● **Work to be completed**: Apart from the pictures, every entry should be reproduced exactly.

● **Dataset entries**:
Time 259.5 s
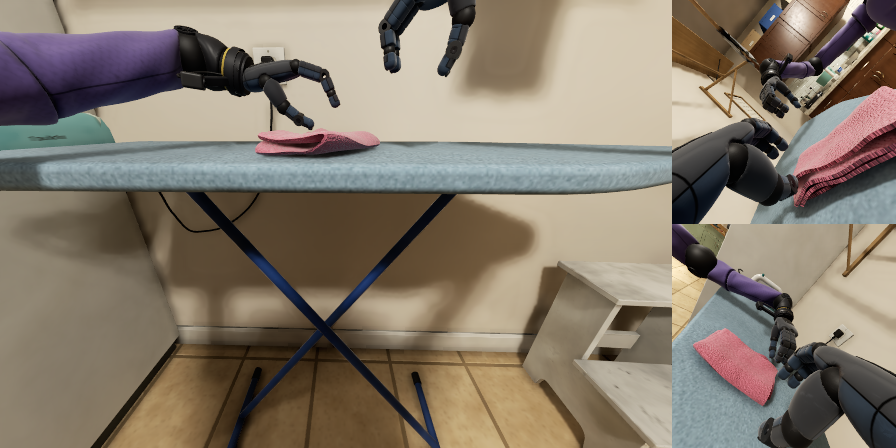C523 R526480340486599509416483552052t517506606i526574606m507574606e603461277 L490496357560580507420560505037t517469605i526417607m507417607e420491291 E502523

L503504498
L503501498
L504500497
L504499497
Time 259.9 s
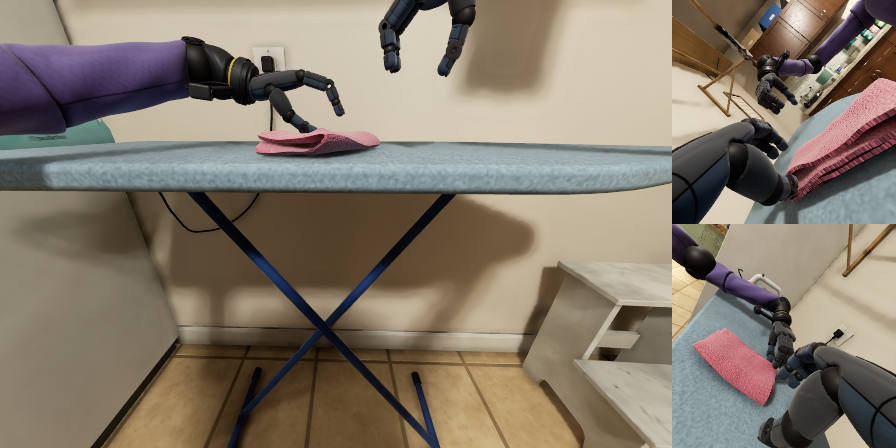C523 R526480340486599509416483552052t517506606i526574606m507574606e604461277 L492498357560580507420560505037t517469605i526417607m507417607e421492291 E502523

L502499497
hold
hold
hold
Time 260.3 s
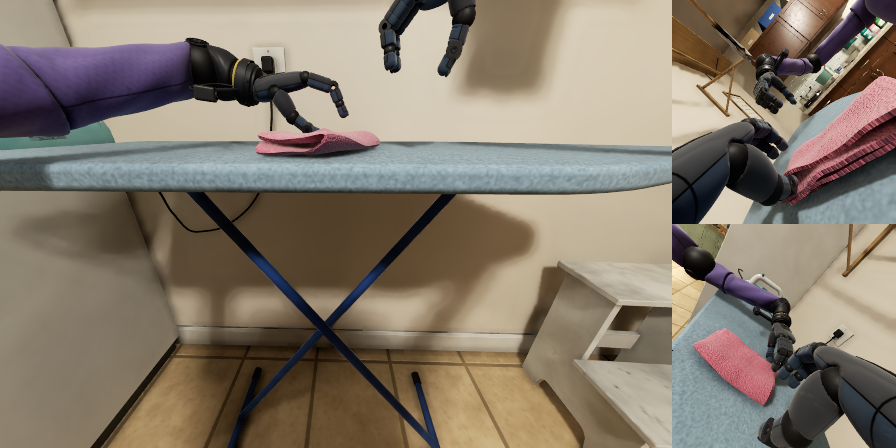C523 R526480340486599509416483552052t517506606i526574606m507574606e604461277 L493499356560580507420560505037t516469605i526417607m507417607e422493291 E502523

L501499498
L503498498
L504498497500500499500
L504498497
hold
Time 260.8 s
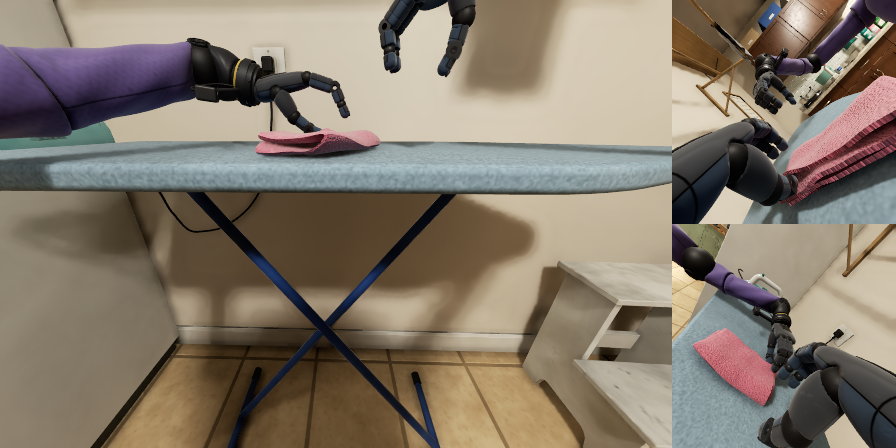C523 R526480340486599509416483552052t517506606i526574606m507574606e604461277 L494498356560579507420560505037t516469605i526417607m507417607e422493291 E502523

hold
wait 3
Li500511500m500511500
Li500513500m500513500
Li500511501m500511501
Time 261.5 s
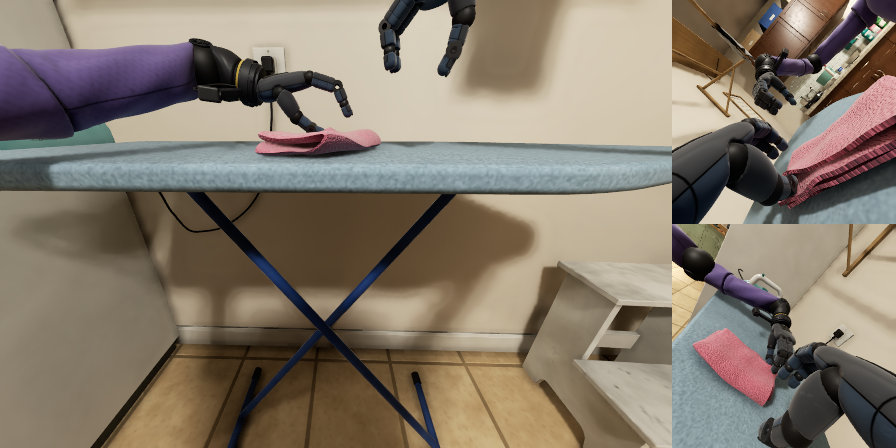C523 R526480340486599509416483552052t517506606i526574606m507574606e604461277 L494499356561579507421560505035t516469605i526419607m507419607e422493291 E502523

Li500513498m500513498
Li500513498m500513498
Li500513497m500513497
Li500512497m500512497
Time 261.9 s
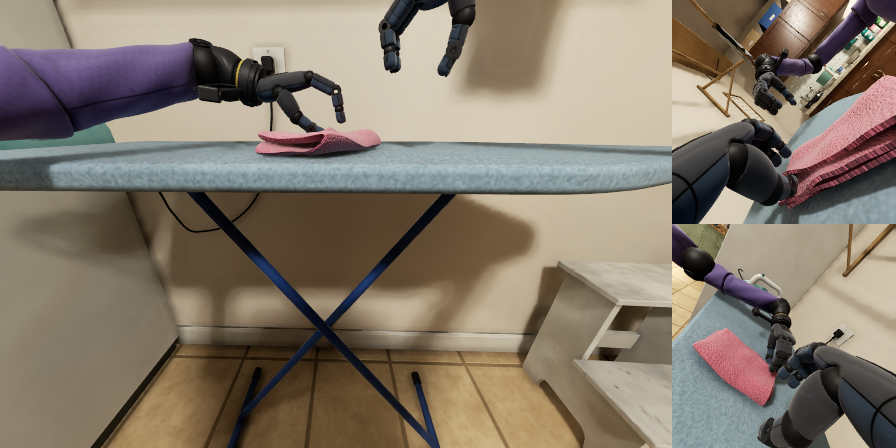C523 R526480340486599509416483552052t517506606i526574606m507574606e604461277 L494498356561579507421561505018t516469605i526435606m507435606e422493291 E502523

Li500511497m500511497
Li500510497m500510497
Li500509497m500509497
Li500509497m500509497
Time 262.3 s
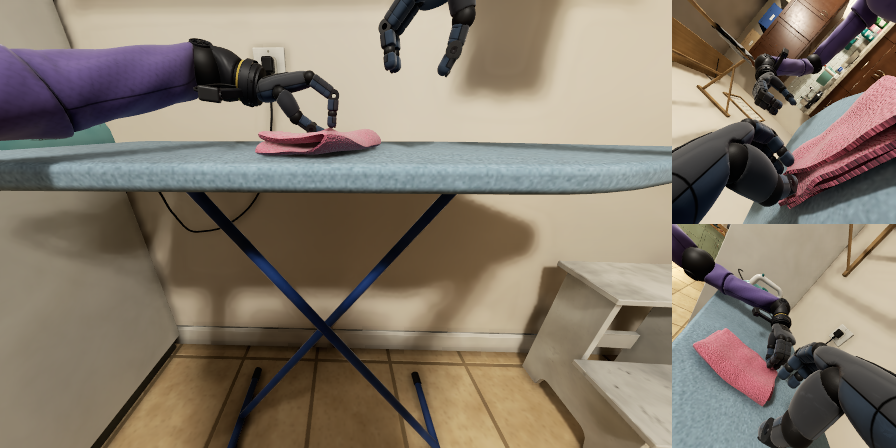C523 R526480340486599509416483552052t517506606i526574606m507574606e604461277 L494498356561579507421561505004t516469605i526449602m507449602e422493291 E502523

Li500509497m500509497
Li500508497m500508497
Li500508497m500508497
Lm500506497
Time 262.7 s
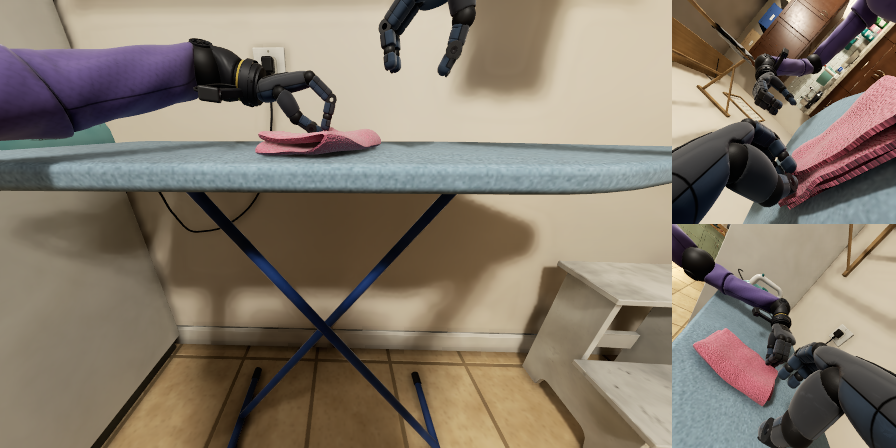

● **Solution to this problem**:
Time 259.5 s
C523 R526480340486599509416483552052t517506606i526574606m507574606e603461277 L490496357560580507420560505037t517469605i526417607m507417607e420491291 E502523

L503504498
L503501498
L504500497
L504499497
Time 259.9 s
C523 R526480340486599509416483552052t517506606i526574606m507574606e604461277 L492498357560580507420560505037t517469605i526417607m507417607e421492291 E502523

L502499497
hold
hold
hold
Time 260.3 s
C523 R526480340486599509416483552052t517506606i526574606m507574606e604461277 L493499356560580507420560505037t516469605i526417607m507417607e422493291 E502523

L501499498
L503498498
L504498497500500499500
L504498497
hold
Time 260.8 s
C523 R526480340486599509416483552052t517506606i526574606m507574606e604461277 L494498356560579507420560505037t516469605i526417607m507417607e422493291 E502523

hold
wait 3
Li500511500m500511500
Li500513500m500513500
Li500511501m500511501
Time 261.5 s
C523 R526480340486599509416483552052t517506606i526574606m507574606e604461277 L494499356561579507421560505035t516469605i526419607m507419607e422493291 E502523

Li500513498m500513498
Li500513498m500513498
Li500513497m500513497
Li500512497m500512497
Time 261.9 s
C523 R526480340486599509416483552052t517506606i526574606m507574606e604461277 L494498356561579507421561505018t516469605i526435606m507435606e422493291 E502523

Li500511497m500511497
Li500510497m500510497
Li500509497m500509497
Li500509497m500509497
Time 262.3 s
C523 R526480340486599509416483552052t517506606i526574606m507574606e604461277 L494498356561579507421561505004t516469605i526449602m507449602e422493291 E502523

Li500509497m500509497
Li500508497m500508497
Li500508497m500508497
Lm500506497
Time 262.7 s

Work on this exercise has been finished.